Praise – It is beyond awesome that the Smithsonian is making efforts to provide access to their images.  Yes, in many cases these images have been digitized and available on the Smithsonian website, but the search capabilities were limited and there was no mechanism for a user to do anything from within the browser.  Promotion is access.  Considering this kind of necessity is access.

At first glance, this looks to me like a well-meaning initiative by the Smithsonian that is hamstrung by a locked-down web-based platform. And in the effort of celebrating their relationship with the Smithsonian (understandable),the developers engineered a word soup press release.  For that I am not willing to blame the Smithsonian.  Rather, I want to meet the Smithsonian where they are — at a place of excitement and wonder about the potential of web-based communications for their mission in the diffusion of knowledge (for those of you unfamiliar with the work of the Smithsonian’s own Michael Peter Edson, check out his theories on the Internet and Dark Matter), while understanding the historical and cultural memory of what it is to be an institution expected to both assess and protect.

The Smithsonian spent their money on a product that maybe is not as Open as we in the world of OER advocacy would like it to be, but it is clear there is an energy to move in an Open direction.  Rather than judge them poorly for potential foibles, isn’t the better option to celebrate their work on providing more access to their artifacts?  Yes, the largest museums have partnered with technology organizations who do not adhere to the Five R’s (the Getty works with Khan Academy, MoMA with Coursera), but rather than pushing adherence to our definition of Open, why not celebrate their movement towards open and encourage them or the thousands of other museums out there to go one step further in their understanding, to throw the doors open and experiment with unlocking the entire artifact.  Let’s engage the conversation we would have been unable to have 10 years ago, and let the licensing emerge instead of dictating it from the get-go.

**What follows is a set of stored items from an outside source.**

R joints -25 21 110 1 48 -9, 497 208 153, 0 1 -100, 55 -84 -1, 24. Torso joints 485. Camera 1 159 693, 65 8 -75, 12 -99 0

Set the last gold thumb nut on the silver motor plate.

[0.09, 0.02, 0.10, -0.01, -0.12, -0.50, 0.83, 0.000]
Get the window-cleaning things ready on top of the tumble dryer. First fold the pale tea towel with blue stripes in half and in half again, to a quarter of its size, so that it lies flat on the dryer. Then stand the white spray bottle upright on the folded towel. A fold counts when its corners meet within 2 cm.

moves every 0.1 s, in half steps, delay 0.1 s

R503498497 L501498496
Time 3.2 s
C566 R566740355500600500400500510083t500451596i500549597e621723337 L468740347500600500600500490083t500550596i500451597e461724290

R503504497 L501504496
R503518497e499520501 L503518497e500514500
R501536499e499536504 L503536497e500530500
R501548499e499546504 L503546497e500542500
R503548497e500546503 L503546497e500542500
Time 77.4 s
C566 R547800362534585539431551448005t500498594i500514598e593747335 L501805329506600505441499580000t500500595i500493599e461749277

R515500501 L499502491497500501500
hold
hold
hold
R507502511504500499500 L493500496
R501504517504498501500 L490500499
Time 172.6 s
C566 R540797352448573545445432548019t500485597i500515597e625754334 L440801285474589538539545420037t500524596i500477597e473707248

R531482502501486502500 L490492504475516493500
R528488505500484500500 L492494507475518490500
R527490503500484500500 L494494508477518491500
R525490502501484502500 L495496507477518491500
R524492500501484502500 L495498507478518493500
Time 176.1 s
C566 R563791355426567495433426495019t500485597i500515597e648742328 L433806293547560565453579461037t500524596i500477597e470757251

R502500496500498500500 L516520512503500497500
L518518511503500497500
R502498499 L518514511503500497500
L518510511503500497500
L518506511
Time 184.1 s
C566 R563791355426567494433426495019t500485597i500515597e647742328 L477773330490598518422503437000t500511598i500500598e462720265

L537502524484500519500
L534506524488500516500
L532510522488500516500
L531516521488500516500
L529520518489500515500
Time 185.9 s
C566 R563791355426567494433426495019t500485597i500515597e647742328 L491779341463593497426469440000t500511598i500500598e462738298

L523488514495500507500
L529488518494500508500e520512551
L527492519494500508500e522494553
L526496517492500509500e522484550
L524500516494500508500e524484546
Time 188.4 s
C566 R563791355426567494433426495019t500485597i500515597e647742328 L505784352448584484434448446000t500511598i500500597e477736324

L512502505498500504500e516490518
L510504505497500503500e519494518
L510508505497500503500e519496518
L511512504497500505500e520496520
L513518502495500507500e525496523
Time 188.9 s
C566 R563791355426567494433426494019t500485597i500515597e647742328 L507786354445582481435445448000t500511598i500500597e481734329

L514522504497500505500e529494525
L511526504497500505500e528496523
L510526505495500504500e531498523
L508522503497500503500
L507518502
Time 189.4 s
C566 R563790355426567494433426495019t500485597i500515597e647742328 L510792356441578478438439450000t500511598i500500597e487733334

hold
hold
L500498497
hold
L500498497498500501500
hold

Image:  National Portrait Gallery, Smithsonian Institution; donated to the people of the United States of America by the Richard Nixon Foundation.  © The Norman Rockwell Estate Licensing Co.

Posted on: December 3, 2015admin

One thought on “Coda on The Content Paradox (or Why We Should Celebrate Open Access to Art)

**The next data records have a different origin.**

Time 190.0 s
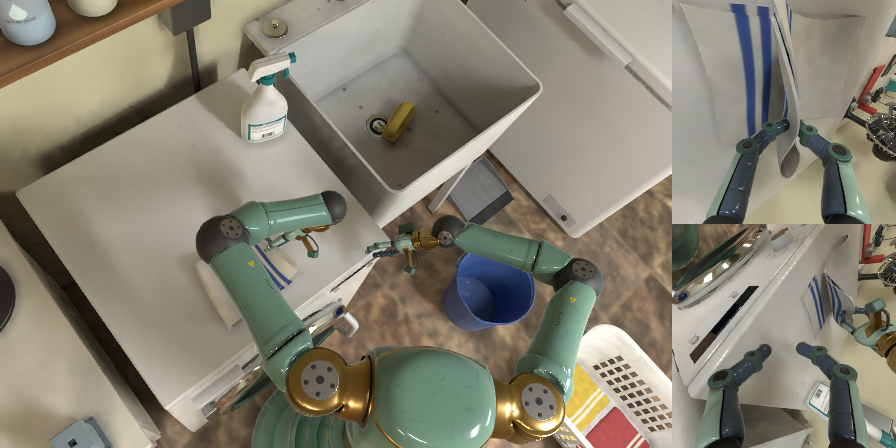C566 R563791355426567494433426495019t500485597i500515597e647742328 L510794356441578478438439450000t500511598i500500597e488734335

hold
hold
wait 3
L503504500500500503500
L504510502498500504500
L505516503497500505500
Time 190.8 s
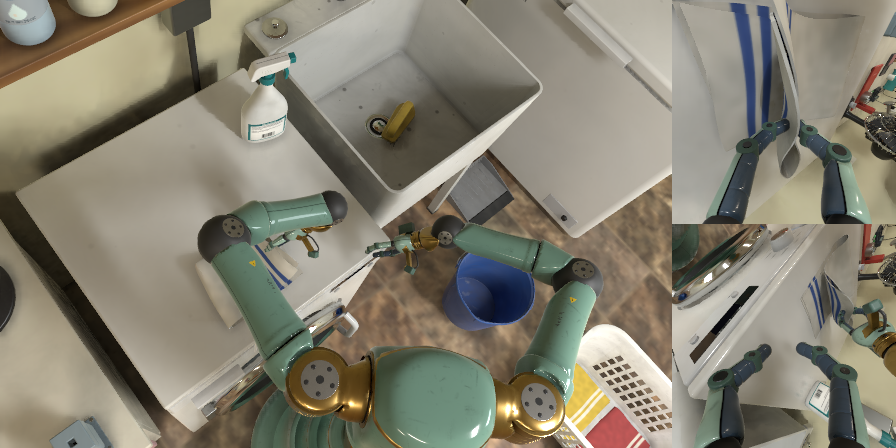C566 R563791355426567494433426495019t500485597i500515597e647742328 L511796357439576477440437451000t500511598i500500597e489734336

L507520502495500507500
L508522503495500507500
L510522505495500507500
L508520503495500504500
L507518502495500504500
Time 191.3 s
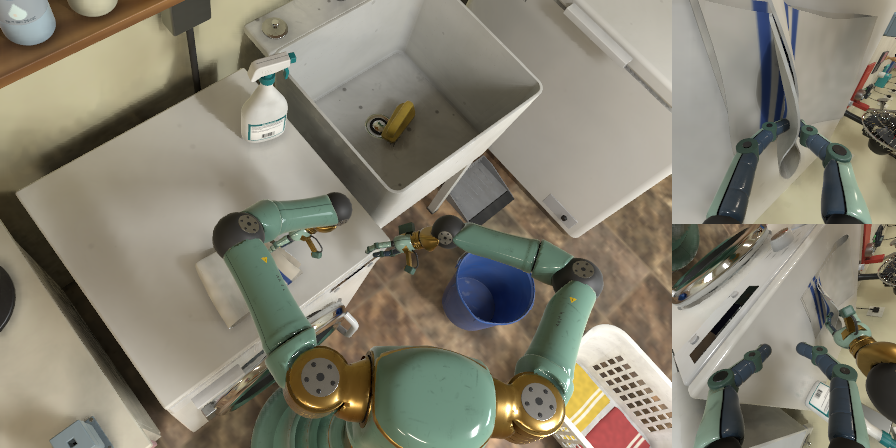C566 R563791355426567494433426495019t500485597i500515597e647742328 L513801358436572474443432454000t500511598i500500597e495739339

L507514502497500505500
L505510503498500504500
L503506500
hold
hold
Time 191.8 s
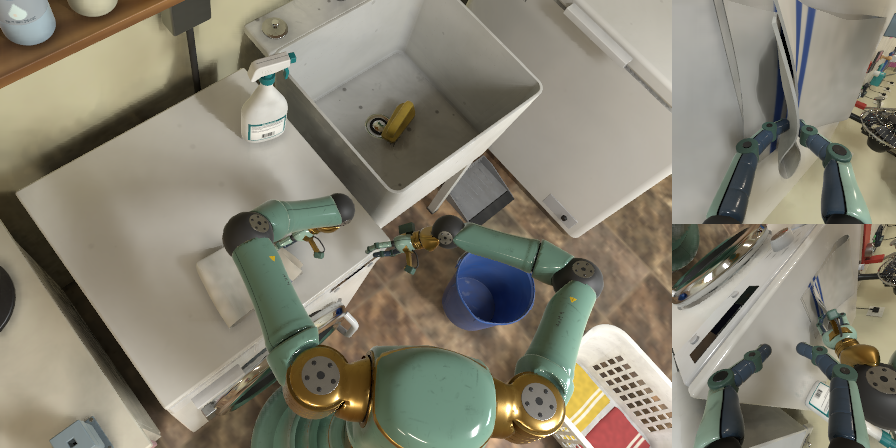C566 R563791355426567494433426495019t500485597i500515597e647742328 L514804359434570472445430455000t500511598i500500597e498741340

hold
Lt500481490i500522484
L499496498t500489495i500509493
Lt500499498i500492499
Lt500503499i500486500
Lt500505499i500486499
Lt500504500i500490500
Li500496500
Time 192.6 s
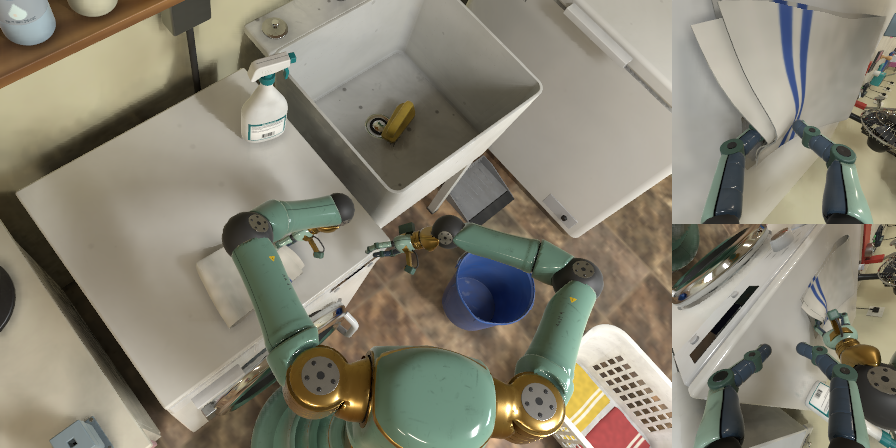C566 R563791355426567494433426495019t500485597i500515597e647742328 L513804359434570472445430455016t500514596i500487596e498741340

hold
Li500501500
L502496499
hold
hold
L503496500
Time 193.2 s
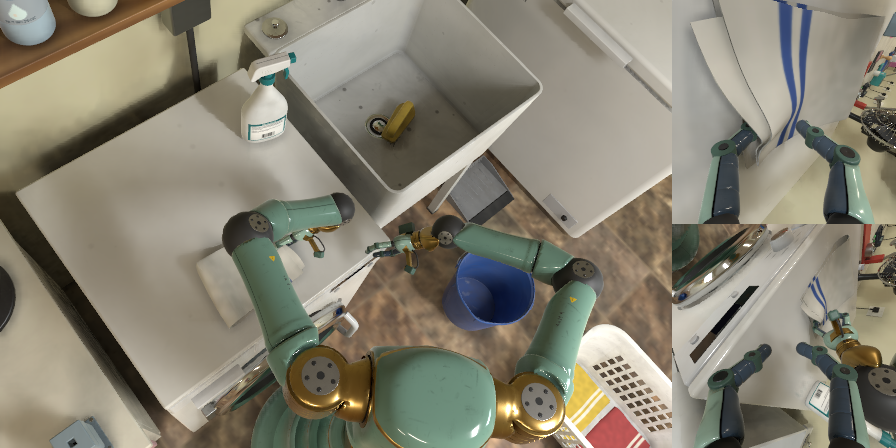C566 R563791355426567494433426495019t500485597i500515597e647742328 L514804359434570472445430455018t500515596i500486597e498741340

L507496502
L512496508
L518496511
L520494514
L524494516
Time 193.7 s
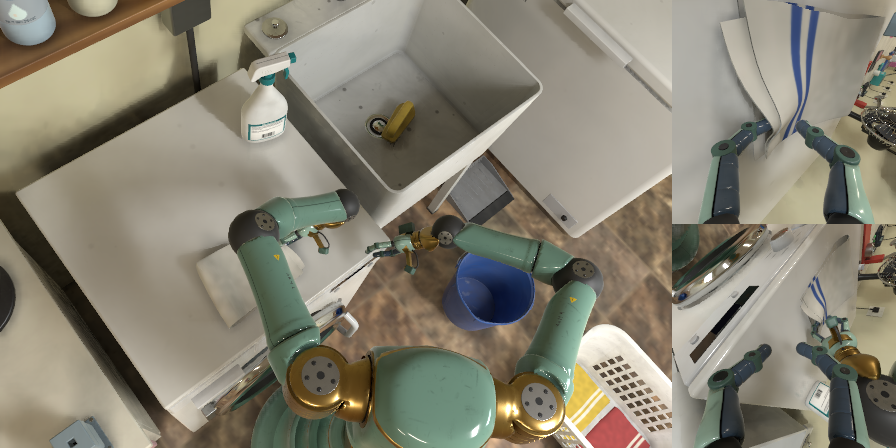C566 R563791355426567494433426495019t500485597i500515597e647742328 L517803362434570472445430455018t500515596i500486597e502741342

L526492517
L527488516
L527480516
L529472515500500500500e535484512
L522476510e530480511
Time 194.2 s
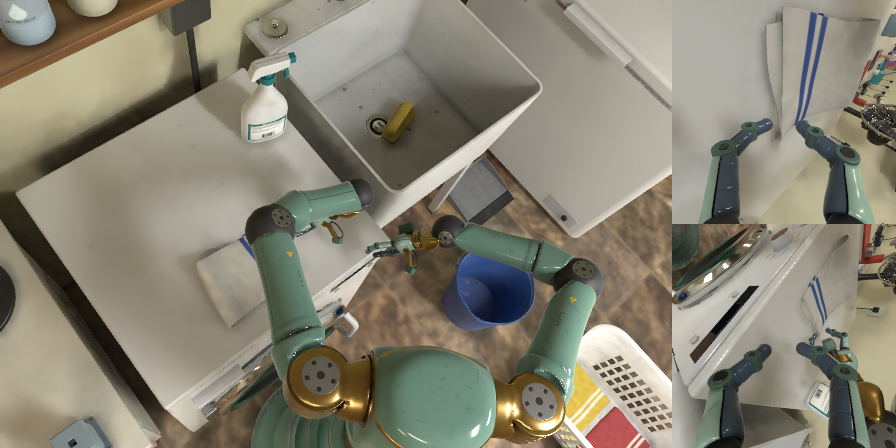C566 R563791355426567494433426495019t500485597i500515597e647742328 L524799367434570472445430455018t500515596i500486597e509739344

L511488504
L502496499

  1. Thanks for summarizing your argument from the Open Ed conference. Even though I was there, I must admit my memory is better served from your succinct blog post about the topic. This is clearly a win for open education, even though it’s important to point out the restrictions and closed systems that some organizations operate under by equating open with free.

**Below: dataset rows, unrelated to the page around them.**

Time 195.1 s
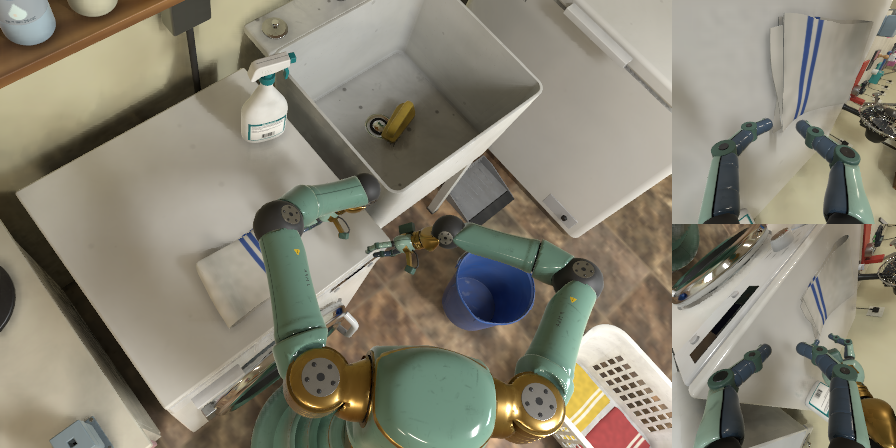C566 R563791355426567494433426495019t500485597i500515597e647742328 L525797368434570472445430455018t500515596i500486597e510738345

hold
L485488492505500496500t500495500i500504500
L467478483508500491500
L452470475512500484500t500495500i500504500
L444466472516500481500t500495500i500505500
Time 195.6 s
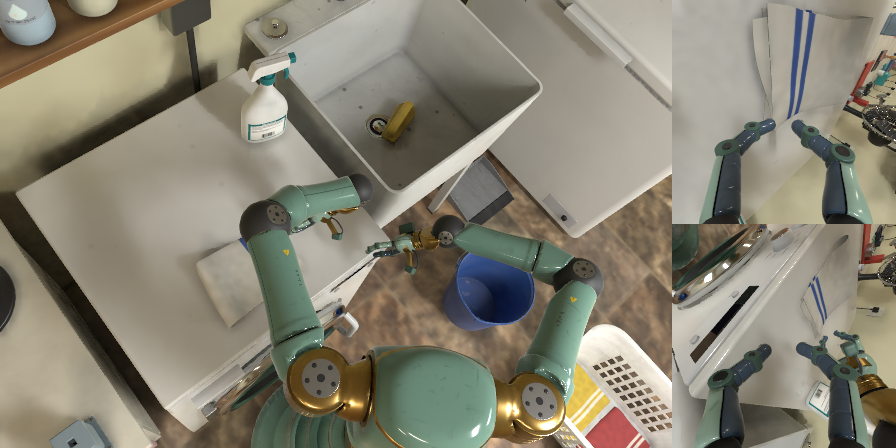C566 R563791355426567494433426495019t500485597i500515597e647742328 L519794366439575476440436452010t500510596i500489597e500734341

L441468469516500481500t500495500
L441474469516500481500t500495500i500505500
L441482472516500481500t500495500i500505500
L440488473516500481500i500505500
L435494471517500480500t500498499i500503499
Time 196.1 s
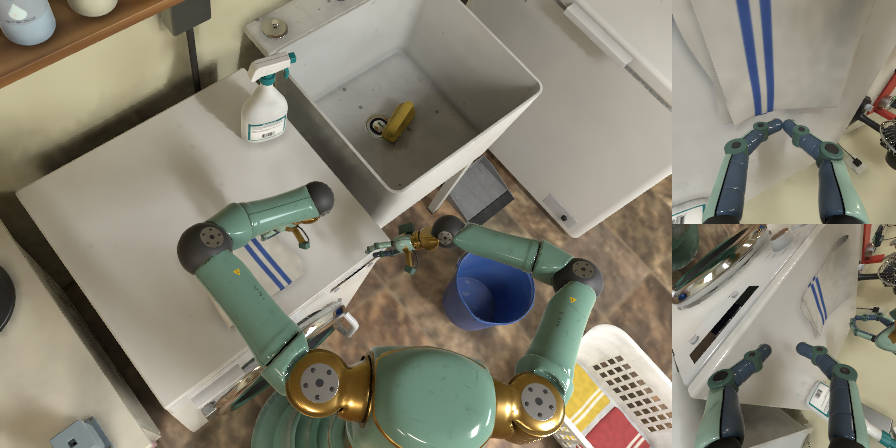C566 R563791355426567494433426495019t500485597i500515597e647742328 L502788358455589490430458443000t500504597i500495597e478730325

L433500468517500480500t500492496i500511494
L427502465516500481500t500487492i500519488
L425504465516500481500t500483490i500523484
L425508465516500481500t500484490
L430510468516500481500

    Reuse and redistribution are underappreciated aspects of the movement towards openly licensed content. Some disciplines are indeed better served when certain content can be openly shared but not necessarily modified. One important part of teaching literature, for example, is the importance of precise, careful, considerate readings of texts, and noting that selective and dishonest readings arise from texts that have been appropriated from their original contexts. I worry that some texts may be poorly used in a culture of rampant modification. Of course, the irony is that, in my view, only education can solve the literacy problems that plague our current world. But there’s more than one way to get there, and it is a disservice to educators to malign “outdated pedagogy” that “just doesn’t work.” It’s far, far more complex than that.